Teo Interview


Introduce Yourself: I am Teo, an introverted incoming freshman.

Thoughts On People In The World?: Despite the continuous increase of bad news brought about by humanity itself, I do believe that the good still outweigh the bad. I truly believe that there is light in everyone’s thoughts and warmth in everyone’s hearts.

What are your inspirations & goals?: First and foremost, I’d like to be successful in my future career, and I’d like that my passion would be as strong as ever regardless of stressful situations I may encounter that may drag me down or even make me dislike what I aspire to be.

How would you impact the world?: As simple as it may seem, I’d start to impact the world by treating people with kindness. I strongly believe that kindness is one of the many universal languages we have. If I treat people with kindness, it acts like a beacon for others to continue spreading what is right rather than what is wrong. Also, if I were to finish my studies, I would like to give back to people, even if I have to work for free. Nothing sounds as better as being able to help save lives and make people smile.

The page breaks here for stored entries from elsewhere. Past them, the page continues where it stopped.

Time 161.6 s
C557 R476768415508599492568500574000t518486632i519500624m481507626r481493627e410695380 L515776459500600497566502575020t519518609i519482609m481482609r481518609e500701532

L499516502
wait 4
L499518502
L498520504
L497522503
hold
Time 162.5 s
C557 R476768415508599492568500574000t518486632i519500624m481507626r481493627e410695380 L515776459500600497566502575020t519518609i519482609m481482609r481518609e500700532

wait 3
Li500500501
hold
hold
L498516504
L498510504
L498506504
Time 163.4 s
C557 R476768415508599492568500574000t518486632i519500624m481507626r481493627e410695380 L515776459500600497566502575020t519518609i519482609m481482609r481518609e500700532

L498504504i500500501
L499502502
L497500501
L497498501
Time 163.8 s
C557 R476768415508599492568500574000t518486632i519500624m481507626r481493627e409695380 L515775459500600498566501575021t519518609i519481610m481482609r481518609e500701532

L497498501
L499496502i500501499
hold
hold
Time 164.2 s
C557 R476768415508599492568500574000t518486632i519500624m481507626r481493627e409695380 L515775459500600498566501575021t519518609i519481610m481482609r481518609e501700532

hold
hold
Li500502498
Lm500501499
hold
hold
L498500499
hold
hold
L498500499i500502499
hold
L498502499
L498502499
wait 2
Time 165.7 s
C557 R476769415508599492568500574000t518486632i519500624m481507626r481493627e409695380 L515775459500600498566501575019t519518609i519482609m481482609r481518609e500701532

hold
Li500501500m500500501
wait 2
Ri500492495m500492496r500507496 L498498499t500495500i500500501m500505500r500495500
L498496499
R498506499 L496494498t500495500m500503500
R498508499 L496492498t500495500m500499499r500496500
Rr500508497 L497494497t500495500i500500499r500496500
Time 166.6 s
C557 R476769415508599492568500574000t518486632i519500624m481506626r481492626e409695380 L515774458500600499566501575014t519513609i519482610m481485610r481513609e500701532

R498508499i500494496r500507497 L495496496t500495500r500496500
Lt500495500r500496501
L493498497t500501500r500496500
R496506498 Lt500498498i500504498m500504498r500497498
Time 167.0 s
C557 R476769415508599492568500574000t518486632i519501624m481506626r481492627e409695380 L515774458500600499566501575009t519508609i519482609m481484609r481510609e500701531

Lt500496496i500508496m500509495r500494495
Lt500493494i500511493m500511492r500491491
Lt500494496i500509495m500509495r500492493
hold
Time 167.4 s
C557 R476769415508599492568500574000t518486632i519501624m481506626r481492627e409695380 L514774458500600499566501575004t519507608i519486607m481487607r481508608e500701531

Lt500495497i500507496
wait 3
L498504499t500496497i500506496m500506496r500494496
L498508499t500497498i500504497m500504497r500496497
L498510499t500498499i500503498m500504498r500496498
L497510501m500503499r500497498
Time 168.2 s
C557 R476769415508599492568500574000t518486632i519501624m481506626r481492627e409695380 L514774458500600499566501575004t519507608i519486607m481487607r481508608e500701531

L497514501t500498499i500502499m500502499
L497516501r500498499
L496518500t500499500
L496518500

Struggles In Life? : All throughout my life, I have been a really shy person. I think that this has hindered me from reaching my limits. I succumb to the thought that I am satisfied with what I already have, rather than expanding my circle of friends and experiences. My shyness brought me to a position that I get scared to try out new things and to take risks. I want to be able to fully understand what “you only live once’ means. I want to try things and fail, yet improve. I want to break rules and learn from mistakes. I want to be more vocal of my opinions, yet still listen. I want to love, yet be sure. I want to lead, yet still reach out to those I govern over. There are a lot of things that I believed I missed out on due to my being shy, and I like to change it to try and live my life to the fullest.

How do you feel about yourself? Any changes you would make? : Honestly, I feel very mediocre. Like I haven’t achieved or experience enough at my age. I feel like I should be doing more, extending my circle of interests and friends, and stepping out of my comfort zone more. The risks I take are so little that it has confined me in a mentality that I should not do things in fear that I might fail or I may look stupid. I also feel sorry for myself sometimes for being hesitant. If I were more confident, it would surely make me a stronger person. Though changing oneself takes an incredible amount of time and effort, I’d like to change by doing things one step at time.

What does love mean to you?: I think that love has no solid definition. Love is not simply having feelings for your significant other, or having that strong bond you have with your family or friends. Love extends to the depths of everything and anything, whether it be a subject that pierces your interest, a hobby that ignites you, a dream that you want take a hold of, a value you see important, a belief you swear your life to, or even an inanimate object you hold dear.